Думай, Филипушка, думай. У тебя там внутри все задатки стать одним из нас, не противься зову плоти.
Не прощаюсь. Как надумаешь, позови, я всегда рядом. Ну, мне пора на пост, как бы нашего князя не проворонить.
— Так это его вы здесь сторожите?
— Да, вынуждены присматривать. Слишком он для нас опасен. Но, ничего, ты же знаешь, винтовкой я владею в совершенстве, — гость любовно провёл рукавом по прикладу, — и далеко он от меня не уйдёт.
Гость подошёл к священнику и ткнул своим твёрдым каменным пальцем тому в затылок:
— Вот сюда я попадаю не целясь.
Утром отец Филипп проснулся с ощущением головной боли. Причём, не той привычной от давления при смене погоды, а точно кто-то взял и влепил ему во сне хорошую затрещину. Батюшка осторожно потрогал рукой затылок и нащупал порядочного размера шишку.
— Ого, — подумал отец иеромонах, — однако, где-то я во сне славно приложился. Внимательно осмотрел кровать, перетряхнул подушку и, не обнаружив ничего подозрительного, решил собираться в храм на молитву.
Прежде чем войти в Свято-Троицкий собор, батюшка уже по привычке глянул в сторону красноармейца с винтовкой. Увидел, снова дотронулся до затылка:
— Бред какой-то, не может такого быть. С другой стороны, это же Петербург, и здесь может быть всё что угодно.
Он подошёл к мощам святого Александра Невского. Приложился, и вдруг быстро — быстро, точно опасаясь, что кто-нибудь помешает, прошептал:
— Князь! Будь осторожен! Будешь выходить из храма, ради всего святого, не поворачивайся спиной к чёрному воину с винтовкой в руках. Он без промаха стреляет в затылок. Пожалуйста, берегись, без тебя нам никак.
Через час батюшка уже спешил на Московский вокзал, снова восхищался комфортабельным Сапсаном. Он сидел у окна и смотрел на мелькающие дома, деревья, людей, автомобили.

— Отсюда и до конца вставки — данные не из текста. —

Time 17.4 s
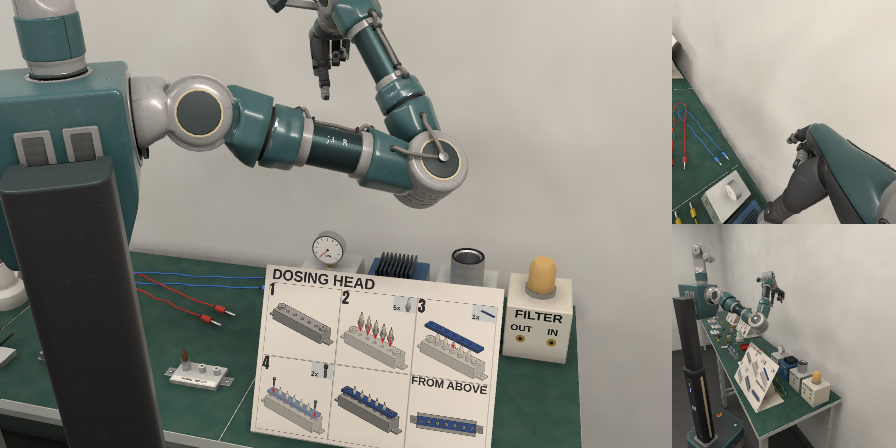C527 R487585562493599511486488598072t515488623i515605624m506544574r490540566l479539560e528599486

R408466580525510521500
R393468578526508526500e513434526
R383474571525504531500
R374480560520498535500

Ещё он вспоминал свой, то ли сон, то ли видение, и необъяснимое чувство жалости наполняло его. Оно зарождалось где-то в груди, поднималось вверх и, собираясь в горле, душило и не давало дышать. Если бы не слёзы.
Что же мы делаем? Сколько искренних и честных погибло, заблудившись в попытках докопаться до истины, смысла и цели жизни, а сколько ещё погибнет, из ангелов превратившись в бесов?
Отец Филипп продолжал глядеть в окно и вдруг прямо перед собой увидел будущую икону Александра Невского. На ней князь, точно часовой, стоит и смотрит прямо перед собой. Его левая рука опирается на рукоять большого двуручного меча, в правой руке -восьмиконечный крест. Всё так, — согласился батюшка, — князь он на то и князь, чтобы носить меч. Иначе как остановишь чёрного воина. И обязательно крест, без него не остановишь себя в желании следовать вслед чёрному ангелу.
Слёзы прекратились сами собой, так же внезапно, как и подступили. Он вновь ощутил покой, как тогда в храме возле мощей святого князя. Откинулся головой на спинку кресла и даже не заметил, как задремал под мерный стук колёс Сапсана.